De son côté, le WoodPark (dont l’investissement a été financé par le FEDER à travers le projet Irisphère II porté par citydev) qui consiste en une série de machines destinées à préparer les bois récupérés sur chantier, n’est pas encore rentable.
Tout récemment, une émanation de BatiTerre soutenue par la Région Wallonne s’est lancée à Liège.
ULEA
Entre 2022 et 2024, le Groupe Terre initie une unité de lavage de récipients alimentaires. Assez rapidement, le groupe se rend à l’évidence, pour obtenir la rentabilité, il faut atteindre un volume conséquent de récipients et faire de gros investissements en machines. Alors que l’entreprise arrivait à peine à 1 million de consignes/an, il faut atteindre un flux de 5 millions pour être rentable. Le projet a été transmis à l’entreprise privée Bring Back qui continue cette activité dans une version plus commerciale.
Terra Alter
Terra Alter a été lancée en 2024 après plusieurs mois d’analyse. Il s’agit d’une légumerie solidaire qui fait le lien entre les producteurs locaux et les cuisines de collectivités (écoles, crèches, hôpitaux). L’atelier de découpe prépare les légumes frais, locaux et bio pour ces cuisines. Ce projet a nécessité une démarche commerciale de persuasion car le prix des produits est deux fois plus cher que celui des surgelés polonais mais il est clair que la qualité n’est pas la même.
La Ressourcerie FAG
Cette ressourcerie a été mise en œuvre en 2023. Elle opère sur la province du Luxembourg. Elle vient collecter à domicile les meubles et objets du quotidien en bon état. Ces produits sont triés par l’équipe avant d’être mis en vente à petits prix dans leur magasin à Libramont ou avec les sociétés partenaires (Terre et l’Entrep’Eau).
L’usine de production Pan-terre
Cette entreprise a été créée dans les années ’80. Elle s’est progressivement mécanisée et automatisée. L’unité vend annuellement 130.000 m2 de panneaux d’isolation acoustique pour un chiffre d’affaires annuel assez constant d’une année à l’autre de 1,6 millions d’€. Elle occupe 10 ETP. Elle est active sur la Belgique, la France et le Grand-Duché du Luxembourg.
Les matières premières entrant dans la composition du panneau sont naturelles : déchets de papier et paille de lin. Mélangées à de l’eau, celles-ci forment une pâte qui sera tout d’abord pressée pour en évacuer le surplus d’eau puis le panneau est séché dans un four pour être enfin poncé/raboté et mis à dimension.
Plusieurs produits sont proposés : le panneau nature, le panneau avec une finition plâtre, fibro-plâtre ou OSB.
Il s’agit de panneaux acoustiques premium dont le prix est 30% plus cher que celui des panneaux en fibres de bois par exemple. Cependant, il possède un grand atout : tout est normé. Tous les types d’utilisation (plancher, plafond, mitoyen) ont été testés et validés par Buildwise, le centre d’innovation pour la construction. Reste évidemment que la mise en œuvre doit se faire en toute connaissance de cause pour atteindre les performances annoncées, jusqu’à -73 dB !

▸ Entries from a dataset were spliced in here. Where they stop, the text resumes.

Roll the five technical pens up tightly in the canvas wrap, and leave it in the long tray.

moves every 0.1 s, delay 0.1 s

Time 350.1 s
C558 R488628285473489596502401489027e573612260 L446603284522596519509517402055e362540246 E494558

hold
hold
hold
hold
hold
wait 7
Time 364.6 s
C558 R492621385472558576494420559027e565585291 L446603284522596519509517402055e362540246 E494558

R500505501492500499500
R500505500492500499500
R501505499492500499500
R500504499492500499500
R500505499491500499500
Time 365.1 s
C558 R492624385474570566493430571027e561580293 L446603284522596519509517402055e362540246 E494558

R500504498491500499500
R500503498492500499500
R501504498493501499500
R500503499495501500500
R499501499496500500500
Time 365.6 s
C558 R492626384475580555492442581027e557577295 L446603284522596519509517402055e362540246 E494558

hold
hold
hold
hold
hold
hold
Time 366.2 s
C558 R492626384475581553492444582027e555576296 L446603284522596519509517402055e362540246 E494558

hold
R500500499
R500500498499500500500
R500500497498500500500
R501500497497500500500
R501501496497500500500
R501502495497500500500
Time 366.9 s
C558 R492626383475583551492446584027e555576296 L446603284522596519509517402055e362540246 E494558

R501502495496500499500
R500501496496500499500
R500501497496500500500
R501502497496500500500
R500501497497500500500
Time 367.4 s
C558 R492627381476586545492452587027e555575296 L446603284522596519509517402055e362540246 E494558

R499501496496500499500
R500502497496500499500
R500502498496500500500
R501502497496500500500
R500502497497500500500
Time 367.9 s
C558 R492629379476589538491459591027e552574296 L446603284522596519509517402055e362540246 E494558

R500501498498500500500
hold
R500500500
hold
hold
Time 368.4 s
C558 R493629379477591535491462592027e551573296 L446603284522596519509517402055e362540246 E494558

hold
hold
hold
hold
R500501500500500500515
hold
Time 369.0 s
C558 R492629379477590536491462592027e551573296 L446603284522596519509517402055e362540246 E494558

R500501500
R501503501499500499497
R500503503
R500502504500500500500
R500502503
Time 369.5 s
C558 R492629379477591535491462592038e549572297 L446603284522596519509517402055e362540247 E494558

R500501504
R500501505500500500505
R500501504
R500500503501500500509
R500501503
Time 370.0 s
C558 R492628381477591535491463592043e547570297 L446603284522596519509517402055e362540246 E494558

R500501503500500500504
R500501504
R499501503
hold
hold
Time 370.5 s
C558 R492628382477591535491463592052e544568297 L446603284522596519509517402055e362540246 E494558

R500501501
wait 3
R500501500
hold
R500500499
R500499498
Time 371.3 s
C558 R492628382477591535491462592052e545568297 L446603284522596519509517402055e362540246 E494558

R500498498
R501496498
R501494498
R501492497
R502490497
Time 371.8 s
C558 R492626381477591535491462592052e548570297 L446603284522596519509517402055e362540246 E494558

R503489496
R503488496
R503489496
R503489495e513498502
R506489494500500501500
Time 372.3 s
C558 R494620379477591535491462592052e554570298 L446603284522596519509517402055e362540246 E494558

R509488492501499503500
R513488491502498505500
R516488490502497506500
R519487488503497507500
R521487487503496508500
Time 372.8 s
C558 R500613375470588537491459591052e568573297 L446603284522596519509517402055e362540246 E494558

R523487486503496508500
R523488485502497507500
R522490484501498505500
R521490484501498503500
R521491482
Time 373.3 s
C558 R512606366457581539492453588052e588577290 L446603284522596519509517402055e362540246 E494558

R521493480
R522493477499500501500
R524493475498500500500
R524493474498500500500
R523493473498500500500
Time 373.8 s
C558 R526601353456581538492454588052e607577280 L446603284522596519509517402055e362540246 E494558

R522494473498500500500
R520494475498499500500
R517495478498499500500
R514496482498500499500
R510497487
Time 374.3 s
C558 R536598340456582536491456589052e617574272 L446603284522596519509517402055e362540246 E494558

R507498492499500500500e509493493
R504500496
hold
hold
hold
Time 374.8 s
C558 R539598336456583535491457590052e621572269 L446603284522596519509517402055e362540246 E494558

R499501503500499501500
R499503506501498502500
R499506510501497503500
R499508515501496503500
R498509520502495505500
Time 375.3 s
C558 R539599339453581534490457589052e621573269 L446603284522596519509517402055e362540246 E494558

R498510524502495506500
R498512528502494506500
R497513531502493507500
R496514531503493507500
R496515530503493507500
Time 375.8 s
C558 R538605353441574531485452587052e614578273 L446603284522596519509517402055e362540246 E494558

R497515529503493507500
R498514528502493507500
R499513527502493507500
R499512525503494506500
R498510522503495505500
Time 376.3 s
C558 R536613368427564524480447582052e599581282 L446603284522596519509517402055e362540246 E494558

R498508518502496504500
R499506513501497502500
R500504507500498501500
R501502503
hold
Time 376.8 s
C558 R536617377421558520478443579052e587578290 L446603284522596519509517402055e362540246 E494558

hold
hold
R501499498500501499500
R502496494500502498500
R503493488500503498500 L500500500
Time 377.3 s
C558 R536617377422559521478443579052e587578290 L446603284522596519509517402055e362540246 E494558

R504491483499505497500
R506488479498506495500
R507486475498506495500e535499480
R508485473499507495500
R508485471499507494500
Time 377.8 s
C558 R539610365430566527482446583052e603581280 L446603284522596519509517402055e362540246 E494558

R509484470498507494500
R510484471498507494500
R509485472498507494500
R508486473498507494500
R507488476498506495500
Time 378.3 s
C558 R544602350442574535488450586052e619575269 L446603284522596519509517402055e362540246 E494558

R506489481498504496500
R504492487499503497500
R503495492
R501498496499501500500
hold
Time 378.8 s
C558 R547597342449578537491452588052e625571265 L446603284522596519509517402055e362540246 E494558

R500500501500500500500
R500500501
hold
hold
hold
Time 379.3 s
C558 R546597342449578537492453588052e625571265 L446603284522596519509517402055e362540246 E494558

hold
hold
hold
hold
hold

Jusqu’en 2024, l’entreprise s’en sortait relativement bien car elle disposait d’un contrat d’énergie à prix fixe mais depuis 2025, un surcoût annuel de l’ordre de 150-200k € viendra s’ajouter à ses frais d’exploitation dû au coût de l’énergie notamment pour le séchage des panneaux.
Vu le prix de vente déjà élevé, la seule solution sera de réduire les coûts de production. C’est ainsi que plusieurs possibilités sont envisagées et en cours de test pour l’avenir. On évoque ainsi un nouveau process avec un travail de défibrage à sec pour éviter la phase de séchage. On évoque également une composition 100% papier recyclé qui est en cours de certification mais ne sera commercialisable que dans 2 ans. On évoque aussi l’utilisation de textile comme matière première qui renforcerait la performance liée au concept « masse-ressort-masse » nécessaire à une bonne isolation acoustique. Dans une période intermédiaire, une sous-traitance pour l’encollage est envisagée.